5. Adanya Syarat yang Tidak Dipenuhi Secara Jujur (Cacat Administratif atau Penipuan)
Dasar hukum:
• Pasal 22 UU No. 1 Tahun 1974: "Perkawinan dapat dibatalkan apabila para pihak tidak memenuhi syarat-syarat untuk melangsungkan perkawinan."
• Pasal 23: Mengatur siapa saja yang dapat mengajukan pembatalan
• Pasal 27 dan 28: Tentang akibat hukum dari pembatalan
Argumentasi hukum:
Jika terbukti bahwa Stuart menyembunyikan status pernikahannya atau memberikan informasi palsu saat pendaftaran nikah, maka ada alasan hukum untuk membatalkan perkawinan karena cacat kehendak atau penipuan. Ini termasuk pernyataan palsu tentang status lajang atau duda.
Kesimpulan
Perkawinan antara Stuart dan Bunga berpotensi batal karena beberapa alasan hukum yang kuat:
1. Stuart masih memiliki istri yang sah dan tidak ada izin poligami.

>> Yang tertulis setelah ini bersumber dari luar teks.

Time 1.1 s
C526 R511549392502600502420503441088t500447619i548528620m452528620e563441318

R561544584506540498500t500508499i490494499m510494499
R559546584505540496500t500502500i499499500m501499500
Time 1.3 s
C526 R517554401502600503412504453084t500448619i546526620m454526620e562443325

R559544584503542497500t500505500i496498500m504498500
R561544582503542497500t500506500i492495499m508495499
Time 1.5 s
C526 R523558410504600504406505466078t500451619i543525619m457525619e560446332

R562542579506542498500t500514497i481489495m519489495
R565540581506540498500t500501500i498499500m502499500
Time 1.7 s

2. Bunga belum selesai masa iddah.
3. Perbedaan agama tanpa konversi.
4. Tidak memenuhi ketentuan perkawinan campuran.
5. Potensi pemalsuan data atau penipuan terkait status perkawinan Stuart.
Jika perkawinan tetap dipaksakan, maka berisiko dianggap tidak sah dan dapat dibatalkan oleh pengadilan, serta tidak memiliki kekuatan hukum di Indonesia.